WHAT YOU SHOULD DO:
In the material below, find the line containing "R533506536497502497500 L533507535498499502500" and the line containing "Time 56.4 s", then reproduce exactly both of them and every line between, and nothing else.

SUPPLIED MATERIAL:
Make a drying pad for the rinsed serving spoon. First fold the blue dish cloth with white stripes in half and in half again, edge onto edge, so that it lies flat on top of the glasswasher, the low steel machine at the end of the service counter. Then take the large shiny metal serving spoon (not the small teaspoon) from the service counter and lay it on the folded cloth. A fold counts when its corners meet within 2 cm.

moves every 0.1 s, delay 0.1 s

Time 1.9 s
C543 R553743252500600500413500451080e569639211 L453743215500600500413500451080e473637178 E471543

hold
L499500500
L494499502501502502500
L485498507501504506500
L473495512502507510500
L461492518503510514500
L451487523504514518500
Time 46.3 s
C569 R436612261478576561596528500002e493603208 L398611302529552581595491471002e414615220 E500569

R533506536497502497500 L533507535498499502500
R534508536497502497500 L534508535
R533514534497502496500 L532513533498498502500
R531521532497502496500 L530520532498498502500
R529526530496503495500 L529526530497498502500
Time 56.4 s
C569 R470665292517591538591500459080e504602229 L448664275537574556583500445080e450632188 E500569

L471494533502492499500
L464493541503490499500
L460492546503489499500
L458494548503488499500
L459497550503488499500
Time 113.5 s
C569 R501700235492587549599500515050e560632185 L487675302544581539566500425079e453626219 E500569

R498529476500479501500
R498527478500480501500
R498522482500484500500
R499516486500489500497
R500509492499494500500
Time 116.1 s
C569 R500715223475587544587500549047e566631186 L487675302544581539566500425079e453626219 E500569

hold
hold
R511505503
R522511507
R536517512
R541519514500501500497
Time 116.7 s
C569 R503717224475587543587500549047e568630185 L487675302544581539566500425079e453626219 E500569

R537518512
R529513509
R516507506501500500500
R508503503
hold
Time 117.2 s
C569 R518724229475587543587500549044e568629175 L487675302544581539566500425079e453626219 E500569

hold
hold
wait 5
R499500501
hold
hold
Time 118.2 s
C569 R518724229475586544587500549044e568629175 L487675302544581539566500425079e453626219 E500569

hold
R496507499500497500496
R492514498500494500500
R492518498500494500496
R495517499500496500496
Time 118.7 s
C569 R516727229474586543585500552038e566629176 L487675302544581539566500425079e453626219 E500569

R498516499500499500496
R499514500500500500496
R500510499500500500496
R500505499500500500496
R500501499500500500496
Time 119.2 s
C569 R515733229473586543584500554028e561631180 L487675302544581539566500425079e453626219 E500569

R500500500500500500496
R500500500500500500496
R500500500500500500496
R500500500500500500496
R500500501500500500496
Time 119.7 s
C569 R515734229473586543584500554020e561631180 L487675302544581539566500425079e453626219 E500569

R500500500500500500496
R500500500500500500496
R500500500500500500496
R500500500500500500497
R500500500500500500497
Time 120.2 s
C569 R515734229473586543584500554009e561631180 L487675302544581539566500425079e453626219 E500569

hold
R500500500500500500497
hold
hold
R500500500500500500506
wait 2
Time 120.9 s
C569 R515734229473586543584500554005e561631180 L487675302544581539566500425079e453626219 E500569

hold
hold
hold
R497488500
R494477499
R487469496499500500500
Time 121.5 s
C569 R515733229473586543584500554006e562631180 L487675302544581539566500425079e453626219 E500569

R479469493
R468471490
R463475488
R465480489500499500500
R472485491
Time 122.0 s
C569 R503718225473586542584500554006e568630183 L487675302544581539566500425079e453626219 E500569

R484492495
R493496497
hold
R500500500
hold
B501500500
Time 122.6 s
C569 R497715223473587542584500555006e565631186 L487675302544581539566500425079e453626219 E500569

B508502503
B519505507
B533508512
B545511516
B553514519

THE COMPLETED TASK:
R533506536497502497500 L533507535498499502500
R534508536497502497500 L534508535
R533514534497502496500 L532513533498498502500
R531521532497502496500 L530520532498498502500
R529526530496503495500 L529526530497498502500
Time 56.4 s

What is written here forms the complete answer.